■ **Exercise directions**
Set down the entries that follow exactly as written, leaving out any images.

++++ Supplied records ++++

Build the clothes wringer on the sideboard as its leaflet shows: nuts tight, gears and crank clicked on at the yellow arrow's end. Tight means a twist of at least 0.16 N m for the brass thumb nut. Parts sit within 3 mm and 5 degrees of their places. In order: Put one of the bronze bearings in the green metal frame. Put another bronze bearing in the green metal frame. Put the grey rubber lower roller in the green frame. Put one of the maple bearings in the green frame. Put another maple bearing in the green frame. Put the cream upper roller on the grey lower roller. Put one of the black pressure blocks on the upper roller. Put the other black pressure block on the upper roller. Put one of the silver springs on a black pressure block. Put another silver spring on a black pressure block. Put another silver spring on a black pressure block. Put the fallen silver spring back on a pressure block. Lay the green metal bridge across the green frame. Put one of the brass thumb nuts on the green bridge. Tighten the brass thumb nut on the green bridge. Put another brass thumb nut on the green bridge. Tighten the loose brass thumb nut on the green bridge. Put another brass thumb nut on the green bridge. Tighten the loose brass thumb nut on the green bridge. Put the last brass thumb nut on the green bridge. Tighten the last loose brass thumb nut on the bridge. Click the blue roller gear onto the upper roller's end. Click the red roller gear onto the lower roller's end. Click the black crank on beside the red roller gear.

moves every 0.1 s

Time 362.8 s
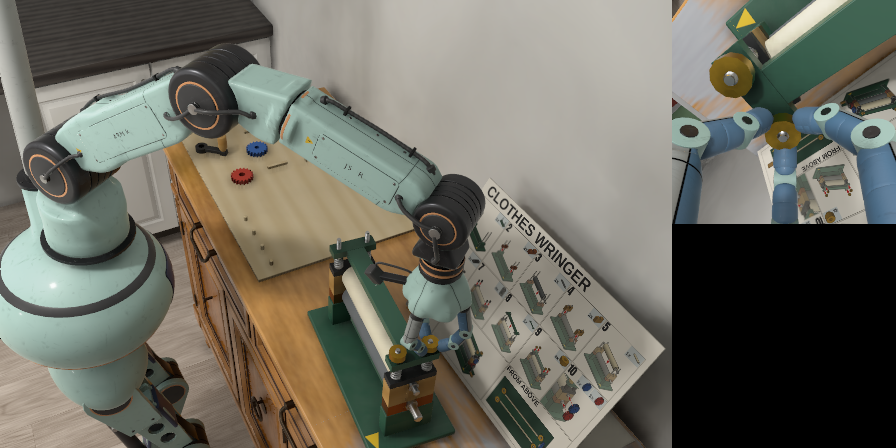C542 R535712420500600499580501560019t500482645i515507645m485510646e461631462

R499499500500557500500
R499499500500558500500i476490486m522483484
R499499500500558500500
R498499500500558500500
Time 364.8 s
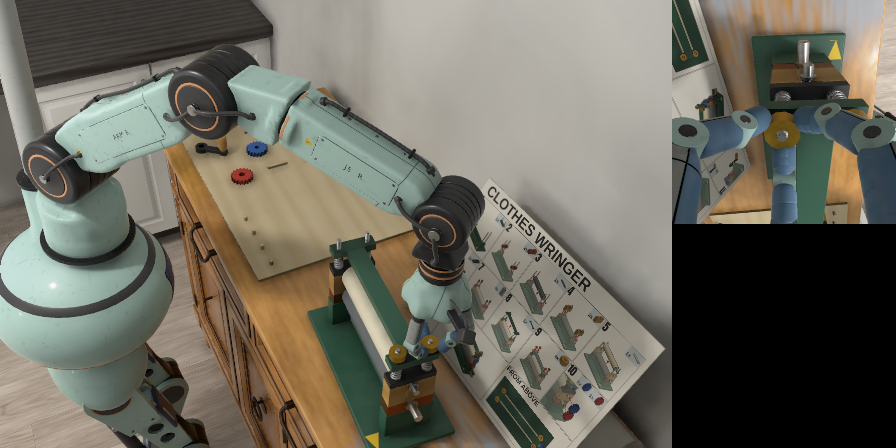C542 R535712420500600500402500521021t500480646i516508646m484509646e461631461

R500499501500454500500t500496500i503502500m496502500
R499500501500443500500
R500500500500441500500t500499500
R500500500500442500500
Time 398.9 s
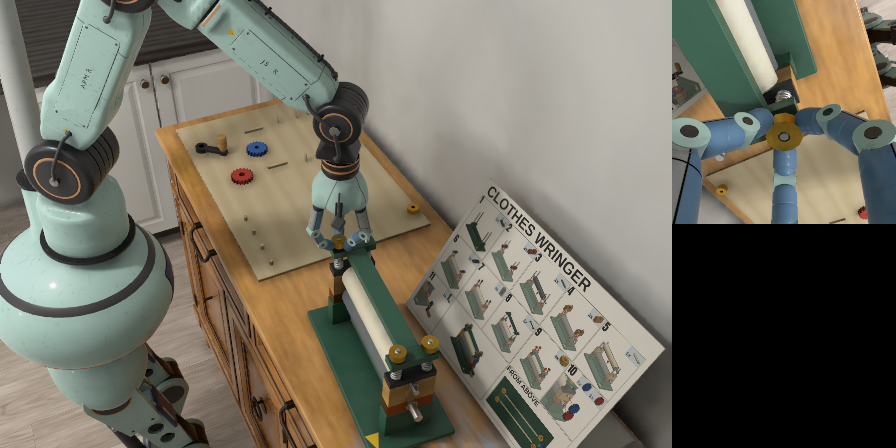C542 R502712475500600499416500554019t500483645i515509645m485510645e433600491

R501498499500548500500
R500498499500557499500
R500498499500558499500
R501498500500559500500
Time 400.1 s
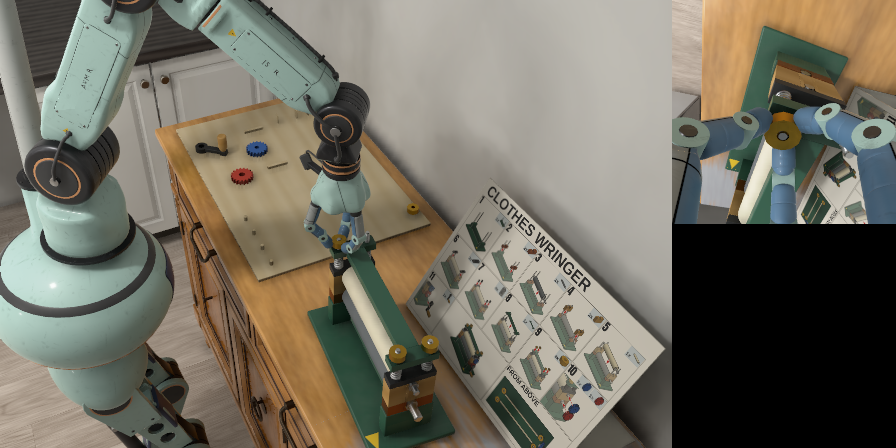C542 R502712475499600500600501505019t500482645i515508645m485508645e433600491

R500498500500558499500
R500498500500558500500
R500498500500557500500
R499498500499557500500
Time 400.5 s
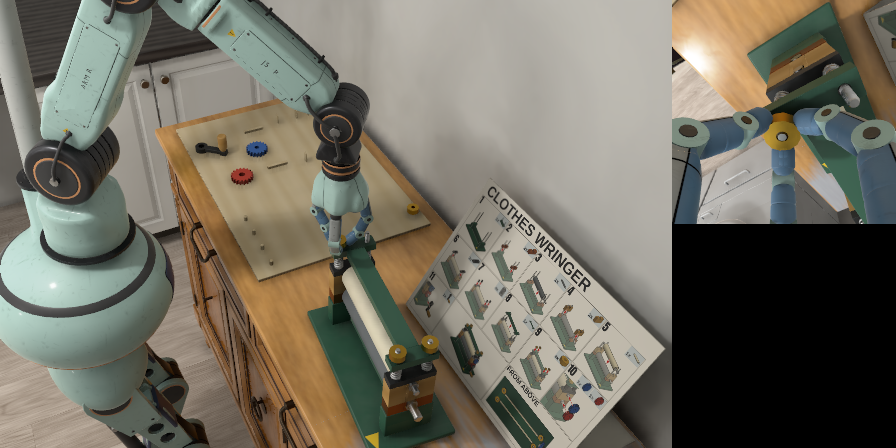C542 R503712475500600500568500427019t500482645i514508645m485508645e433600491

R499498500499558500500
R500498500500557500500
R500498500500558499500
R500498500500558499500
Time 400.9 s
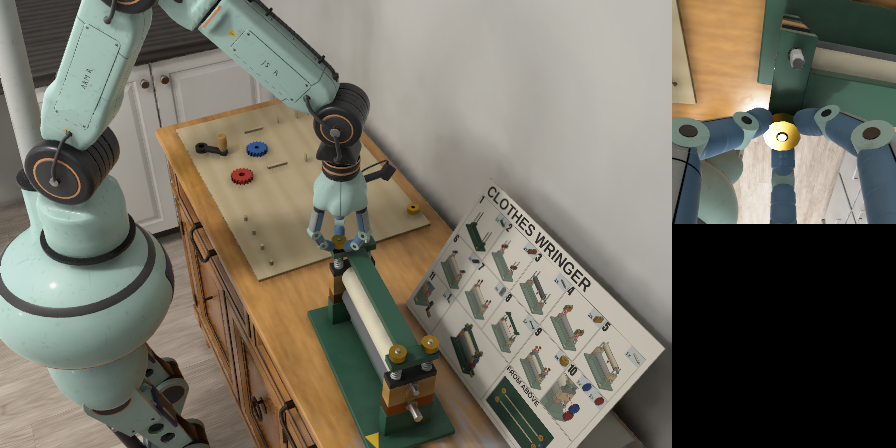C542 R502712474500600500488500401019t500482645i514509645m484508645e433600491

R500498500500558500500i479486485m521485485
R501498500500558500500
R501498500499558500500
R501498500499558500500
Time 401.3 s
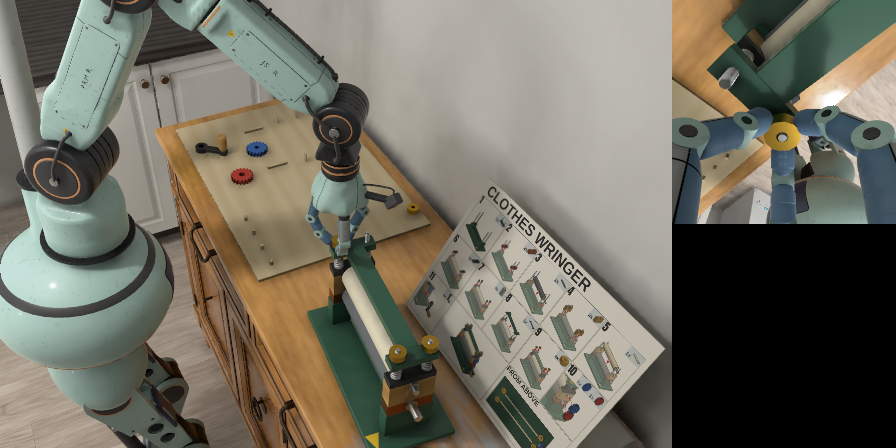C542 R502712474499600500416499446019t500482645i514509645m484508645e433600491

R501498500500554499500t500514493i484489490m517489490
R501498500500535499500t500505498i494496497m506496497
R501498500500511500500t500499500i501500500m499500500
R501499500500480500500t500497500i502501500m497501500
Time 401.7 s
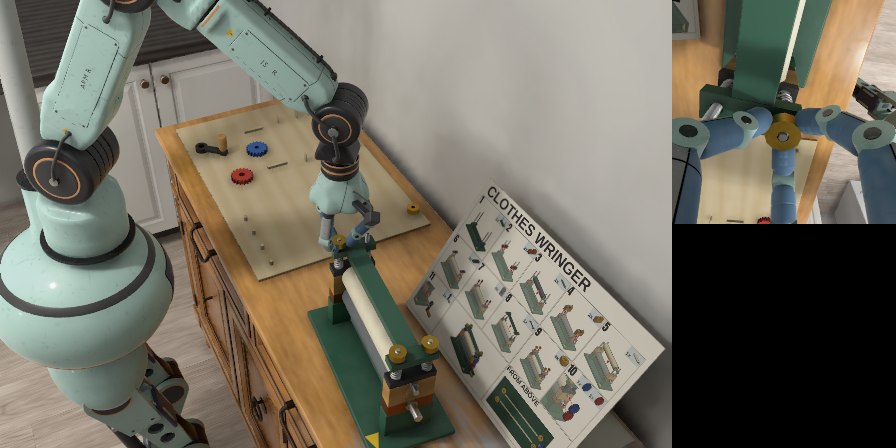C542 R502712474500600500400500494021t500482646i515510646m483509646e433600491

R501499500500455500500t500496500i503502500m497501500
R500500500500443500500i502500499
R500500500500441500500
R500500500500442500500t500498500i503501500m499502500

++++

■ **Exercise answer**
Build the clothes wringer on the sideboard as its leaflet shows: nuts tight, gears and crank clicked on at the yellow arrow's end. Tight means a twist of at least 0.16 N m for the brass thumb nut. Parts sit within 3 mm and 5 degrees of their places. In order: Put one of the bronze bearings in the green metal frame. Put another bronze bearing in the green metal frame. Put the grey rubber lower roller in the green frame. Put one of the maple bearings in the green frame. Put another maple bearing in the green frame. Put the cream upper roller on the grey lower roller. Put one of the black pressure blocks on the upper roller. Put the other black pressure block on the upper roller. Put one of the silver springs on a black pressure block. Put another silver spring on a black pressure block. Put another silver spring on a black pressure block. Put the fallen silver spring back on a pressure block. Lay the green metal bridge across the green frame. Put one of the brass thumb nuts on the green bridge. Tighten the brass thumb nut on the green bridge. Put another brass thumb nut on the green bridge. Tighten the loose brass thumb nut on the green bridge. Put another brass thumb nut on the green bridge. Tighten the loose brass thumb nut on the green bridge. Put the last brass thumb nut on the green bridge. Tighten the last loose brass thumb nut on the bridge. Click the blue roller gear onto the upper roller's end. Click the red roller gear onto the lower roller's end. Click the black crank on beside the red roller gear.

moves every 0.1 s

Time 362.8 s
C542 R535712420500600499580501560019t500482645i515507645m485510646e461631462

R499499500500557500500
R499499500500558500500i476490486m522483484
R499499500500558500500
R498499500500558500500
Time 364.8 s
C542 R535712420500600500402500521021t500480646i516508646m484509646e461631461

R500499501500454500500t500496500i503502500m496502500
R499500501500443500500
R500500500500441500500t500499500
R500500500500442500500
Time 398.9 s
C542 R502712475500600499416500554019t500483645i515509645m485510645e433600491

R501498499500548500500
R500498499500557499500
R500498499500558499500
R501498500500559500500
Time 400.1 s
C542 R502712475499600500600501505019t500482645i515508645m485508645e433600491

R500498500500558499500
R500498500500558500500
R500498500500557500500
R499498500499557500500
Time 400.5 s
C542 R503712475500600500568500427019t500482645i514508645m485508645e433600491

R499498500499558500500
R500498500500557500500
R500498500500558499500
R500498500500558499500
Time 400.9 s
C542 R502712474500600500488500401019t500482645i514509645m484508645e433600491

R500498500500558500500i479486485m521485485
R501498500500558500500
R501498500499558500500
R501498500499558500500
Time 401.3 s
C542 R502712474499600500416499446019t500482645i514509645m484508645e433600491

R501498500500554499500t500514493i484489490m517489490
R501498500500535499500t500505498i494496497m506496497
R501498500500511500500t500499500i501500500m499500500
R501499500500480500500t500497500i502501500m497501500
Time 401.7 s
C542 R502712474500600500400500494021t500482646i515510646m483509646e433600491

R501499500500455500500t500496500i503502500m497501500
R500500500500443500500i502500499
R500500500500441500500
R500500500500442500500t500498500i503501500m499502500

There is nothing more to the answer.